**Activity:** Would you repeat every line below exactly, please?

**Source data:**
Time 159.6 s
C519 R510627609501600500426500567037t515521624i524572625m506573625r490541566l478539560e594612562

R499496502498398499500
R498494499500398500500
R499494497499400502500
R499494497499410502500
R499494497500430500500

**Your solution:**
Time 159.6 s
C519 R510627609501600500426500567037t515521624i524572625m506573625r490541566l478539560e594612562

R499496502498398499500
R498494499500398500500
R499494497499400502500
R499494497499410502500
R499494497500430500500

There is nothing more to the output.